Proposition 5.3 Any optimal strategy of a ZSG is a NE and vice versa.
Proof
This follows immediately from the saddle point property of optimal strategies.
The above discussion shows that the concept of Nash equilibrium generalizes all the solution concepts that we have discussed so far. The main advantage of Nash equilibrium is that it exists even when the previously discussed solution concepts do not. For instance, consider the following games.
Example 5.1 Find all NE (in pure strategies) for Battle of Sexes game.
| $\mathsf{F}$ | $\mathsf{O}$ | |||
| $\mathsf{F}$ | $2$ | $1$ | $0$ | $0$ |
| $\mathsf{O}$ | $0$ | $0$ | $1$ | $2$ |
Example 5.2 Find all NE (in pure strategies) for the game of chicken
| $\mathsf{C}$ | $\mathsf{H}$ | |||
| $\mathsf{C}$ | $3$ | $3$ | $1$ | $10$ |
| $\mathsf{H}$ | $10$ | $1$ | $0$ | $0$ |
Note that a game may not have an equilibrium in pure strategyes.

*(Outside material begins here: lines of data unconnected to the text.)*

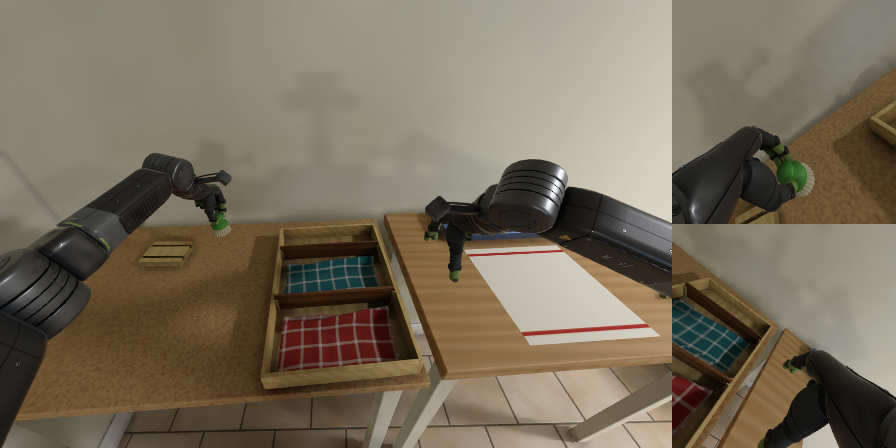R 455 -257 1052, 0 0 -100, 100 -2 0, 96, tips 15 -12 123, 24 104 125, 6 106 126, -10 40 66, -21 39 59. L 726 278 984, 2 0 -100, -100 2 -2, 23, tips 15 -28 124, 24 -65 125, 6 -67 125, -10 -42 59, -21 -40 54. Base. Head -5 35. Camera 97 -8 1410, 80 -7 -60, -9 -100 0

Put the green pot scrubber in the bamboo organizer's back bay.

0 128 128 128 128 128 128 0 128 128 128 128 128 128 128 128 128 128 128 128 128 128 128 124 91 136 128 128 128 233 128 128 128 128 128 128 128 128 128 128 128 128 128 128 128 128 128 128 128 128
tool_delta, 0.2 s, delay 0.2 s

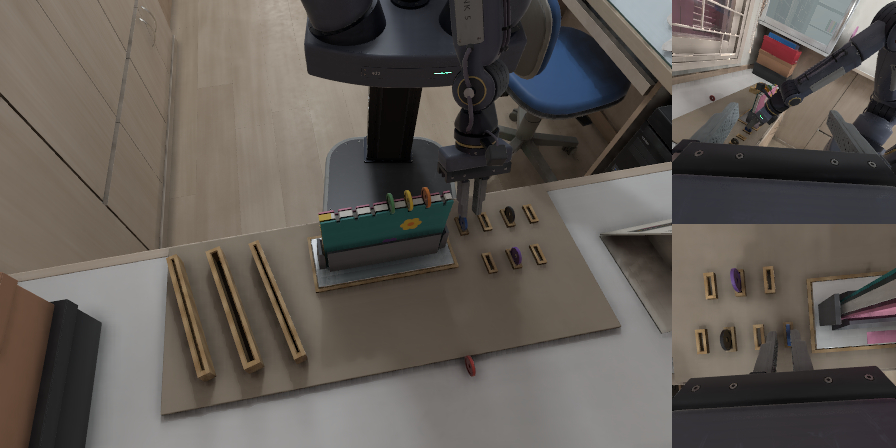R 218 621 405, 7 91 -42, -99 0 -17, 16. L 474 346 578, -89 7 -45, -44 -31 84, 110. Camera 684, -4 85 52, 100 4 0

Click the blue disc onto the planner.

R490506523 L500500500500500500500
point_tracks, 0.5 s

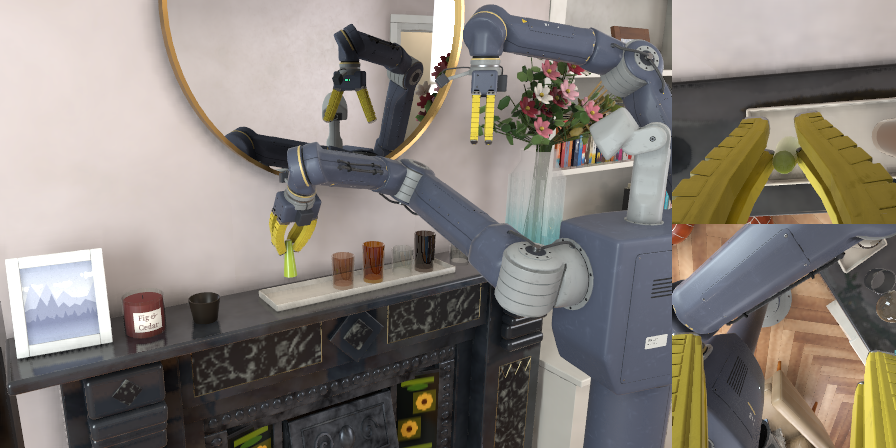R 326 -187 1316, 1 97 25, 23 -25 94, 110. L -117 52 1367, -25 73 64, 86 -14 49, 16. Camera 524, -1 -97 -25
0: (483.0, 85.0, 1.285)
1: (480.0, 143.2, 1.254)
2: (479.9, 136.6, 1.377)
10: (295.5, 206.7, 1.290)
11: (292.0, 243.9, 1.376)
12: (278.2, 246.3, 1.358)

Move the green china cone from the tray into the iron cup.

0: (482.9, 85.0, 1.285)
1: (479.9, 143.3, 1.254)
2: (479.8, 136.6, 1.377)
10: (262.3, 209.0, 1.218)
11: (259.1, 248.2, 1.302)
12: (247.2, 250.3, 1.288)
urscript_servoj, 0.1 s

For example, the game of matching pennies has no equilibrium in pure strategies.
| $\mathsf{H}$ | $\mathsf{T}$ | |||
| $\mathsf{H}$ | $1$ | $-1$ | $-1$ | $1$ |
| $\mathsf{T}$ | $-1$ | $1$ | $1$ | $-1$ |
It is natural to ask if we can seek a NE in mixed strategies in such instances. And, in general, when does a game have a NE?
This question was answered by (Nash 1950; Nash 1951) who showed that any finte game has a NE in mixed strategy. We will come to that proof later.

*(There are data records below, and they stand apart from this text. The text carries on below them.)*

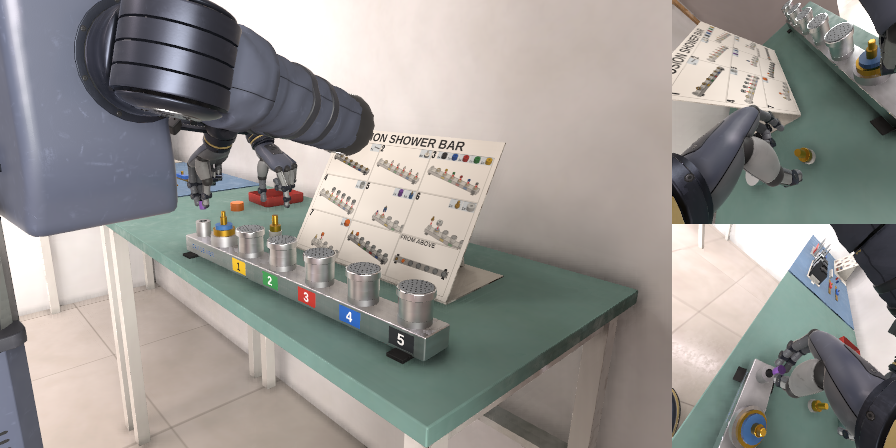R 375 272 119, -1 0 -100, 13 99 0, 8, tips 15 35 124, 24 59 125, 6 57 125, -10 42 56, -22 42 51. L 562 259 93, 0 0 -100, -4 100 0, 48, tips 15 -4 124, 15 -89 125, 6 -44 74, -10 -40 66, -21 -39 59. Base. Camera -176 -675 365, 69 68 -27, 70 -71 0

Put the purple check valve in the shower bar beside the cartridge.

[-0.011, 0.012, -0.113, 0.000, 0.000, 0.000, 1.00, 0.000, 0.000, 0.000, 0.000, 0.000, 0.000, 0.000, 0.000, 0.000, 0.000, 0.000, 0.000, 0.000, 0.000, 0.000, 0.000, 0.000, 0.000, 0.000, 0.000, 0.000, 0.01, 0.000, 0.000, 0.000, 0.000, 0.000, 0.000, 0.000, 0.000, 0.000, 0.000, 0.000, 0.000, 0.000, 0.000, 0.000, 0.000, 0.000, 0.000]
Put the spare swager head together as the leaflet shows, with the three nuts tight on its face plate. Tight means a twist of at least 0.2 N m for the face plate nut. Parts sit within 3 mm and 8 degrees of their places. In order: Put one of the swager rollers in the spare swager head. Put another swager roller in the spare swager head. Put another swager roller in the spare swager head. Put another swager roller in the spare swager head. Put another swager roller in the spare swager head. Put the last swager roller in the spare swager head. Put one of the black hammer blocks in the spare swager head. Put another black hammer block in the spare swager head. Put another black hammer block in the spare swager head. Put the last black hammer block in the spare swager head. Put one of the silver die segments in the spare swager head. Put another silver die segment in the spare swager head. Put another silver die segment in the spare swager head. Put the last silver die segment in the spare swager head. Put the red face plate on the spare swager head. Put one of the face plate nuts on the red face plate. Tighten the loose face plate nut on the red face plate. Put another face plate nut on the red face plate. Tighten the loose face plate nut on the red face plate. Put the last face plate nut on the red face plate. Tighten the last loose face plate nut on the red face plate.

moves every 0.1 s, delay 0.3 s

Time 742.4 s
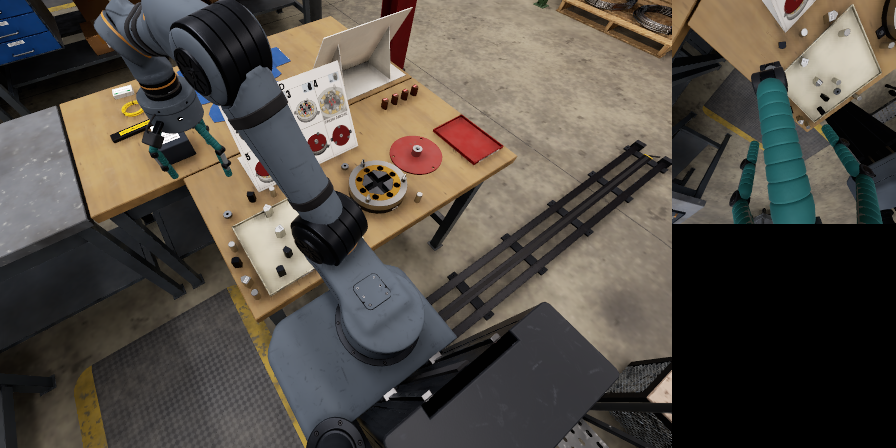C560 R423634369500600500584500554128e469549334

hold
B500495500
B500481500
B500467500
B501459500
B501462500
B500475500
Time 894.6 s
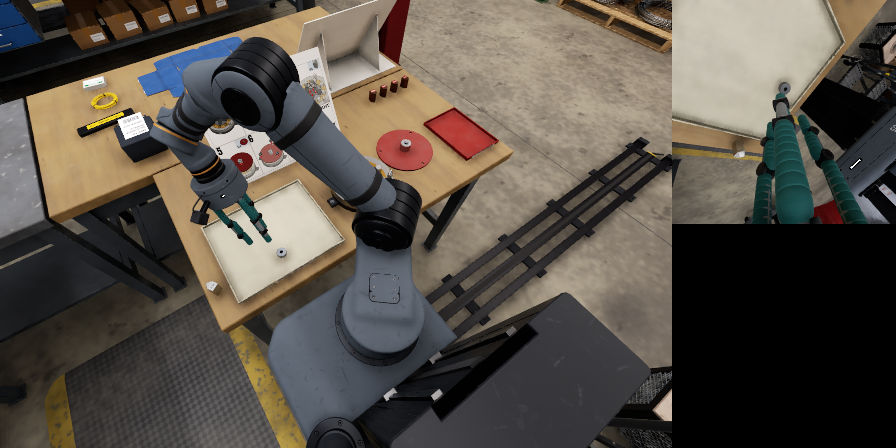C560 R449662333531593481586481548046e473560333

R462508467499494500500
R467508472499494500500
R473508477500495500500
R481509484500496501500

5.3 Computing NE in \(2 × 2\) games
We start by a brute-force method to compute NE in \(2 × 2\) games. This method is just for illustration. Based on the intuition from this method, we will later present an efficient method to compute NE.
Consider the game shown below. We can check that the game has no NE in pure strategies.

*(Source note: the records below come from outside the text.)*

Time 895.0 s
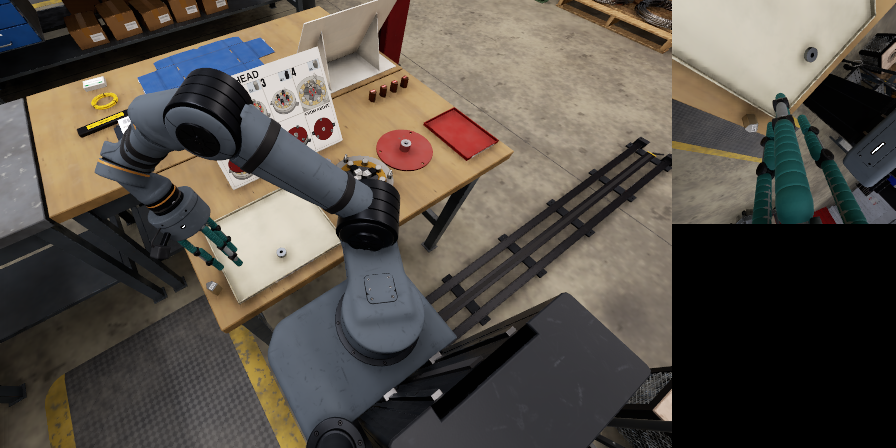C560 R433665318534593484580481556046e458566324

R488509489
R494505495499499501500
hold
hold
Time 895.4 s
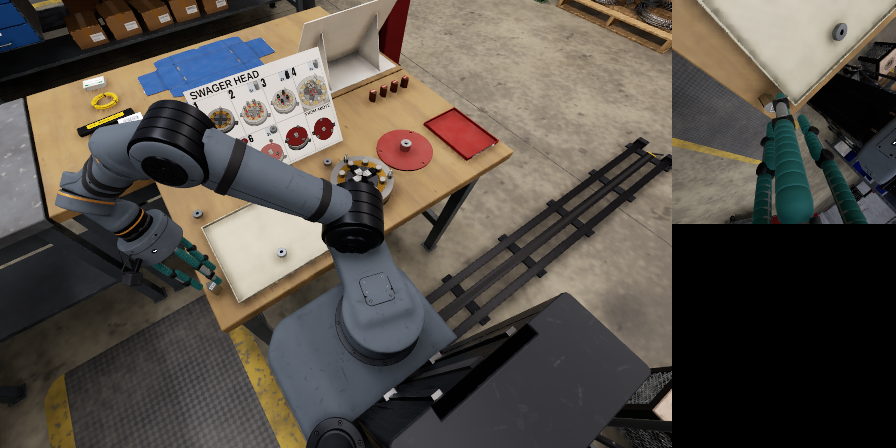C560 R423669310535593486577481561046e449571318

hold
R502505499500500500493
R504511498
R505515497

| $\mathsf{L}$ | $\mathsf{R}$ | |||
| $\mathsf{T}$ | $1$ | $-1$ | $0$ | $2$ |
| $\mathsf{B}$ | $0$ | $1$ | $2$ | $0$ |
Let \(σ_1 = (p, 1-p)\) and \(σ_2 = (q, 1-q)\) be a NE in mixed strategies. Then, the probability distribution of the different actions is shown below:
| $\mathsf{L}$ | $\mathsf{R}$ | |
| $\mathsf{T}$ | $pq$ | $p\left( 1 - q \right)$ |
| $\mathsf{B}$ | $\left( 1 - p \right) \cdot q$ | $\mathrm{1 - p}\left( 1 - q \right)$ |
Thus, we have \[\begin{align*} U_1(p, q) \coloneqq U_1(σ_1, σ_2) &= 1 ⋅ pq + 0 ⋅ p (1-q) + 0 ⋅ (1-p) q + 2 ⋅ (1-p)(1-q) \\ &= 3pq - 2p -2q + 2, \end{align*}\] and \[\begin{align*} U_2(p, q) \coloneqq U_2(σ_1, σ_2) &= -1 ⋅ pq + 2 ⋅ p (1-q) + 1 ⋅ (1-p) q + 0 ⋅ (1-p)(1-q) \\ &= -4pq + 2p + q . \end{align*}\]
Thus, we can think of this as a two player game on the unit square where \(P_1\) chooses \(p \in [0,1]\) and \(P_2\) chooses \(q \in [0,1]\) and the pageoff functions are \(U_1(p, q)\) and \(U_2(p,q)\), respectively.
In this notation, NE is a point \((p,q)\) such that \[ p \in \BR_1(q) \quad\text{and}\quad q \in \BR_2(p). \]
We will now identify the best response maps \(\BR_1\) and \(\BR_2\) and then compute the NE.
5.3.1 Best response map of player 1
Recall that \[ U_1(p,q) = 3 pq - 2p - 2q + 2 = (3q - 2) p - 2q + 2 \] which is linear in \(p\) (for a fixed \(q\)). Thus, \[ \max_{p \in [0,1]} U_1(p,q) = \begin{cases} U_1(1, q) = q, & \hbox{if } 3q - 2 \ge 0 \\ U_1(0, q) = -2q + 2, & \hbox{if } 3q - 2 < 0 \end{cases} \] and \[ \arg\max_{p \in [0,1]} U_1(p,q) = \begin{cases} 1, & \hbox{if } 3q - 2 > 0 \\ [0,1], & \hbox{ if } 3q - 2 = 0 \\ 0, & \hbox{if } 3q - 2 < 0 \end{cases} \]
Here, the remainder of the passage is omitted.